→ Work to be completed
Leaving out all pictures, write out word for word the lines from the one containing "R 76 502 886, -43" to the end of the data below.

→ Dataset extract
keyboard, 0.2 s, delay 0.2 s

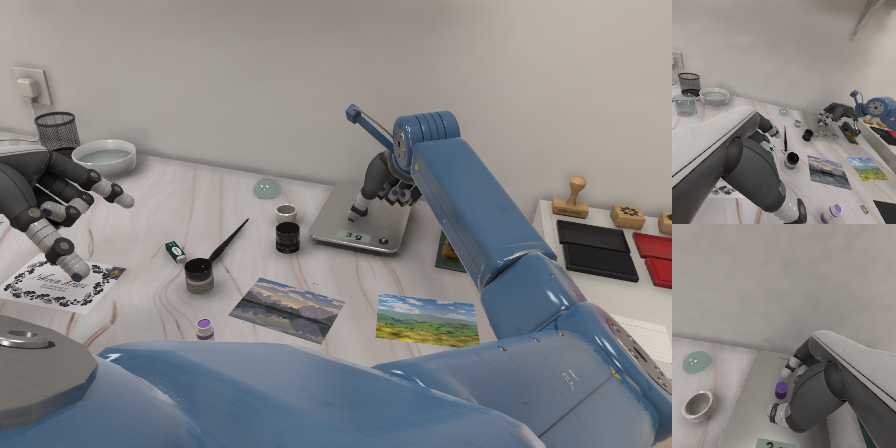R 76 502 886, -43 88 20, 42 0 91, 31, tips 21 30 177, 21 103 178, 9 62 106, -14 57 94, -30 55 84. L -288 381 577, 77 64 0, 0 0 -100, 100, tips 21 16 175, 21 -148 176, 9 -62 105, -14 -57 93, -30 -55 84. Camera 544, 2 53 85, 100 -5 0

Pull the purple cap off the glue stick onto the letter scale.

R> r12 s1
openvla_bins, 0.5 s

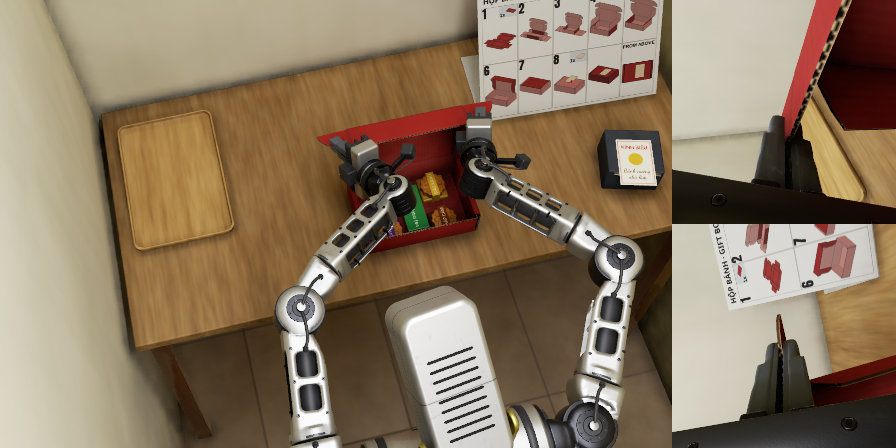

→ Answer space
R 76 502 886, -43 88 20, 42 0 91, 31, tips 21 30 177, 21 103 178, 9 62 106, -14 57 94, -30 55 84. L -288 381 577, 77 64 0, 0 0 -100, 100, tips 21 16 175, 21 -148 176, 9 -62 105, -14 -57 93, -30 -55 84. Camera 544, 2 53 85, 100 -5 0

Pull the purple cap off the glue stick onto the letter scale.

R> r12 s1
openvla_bins, 0.5 s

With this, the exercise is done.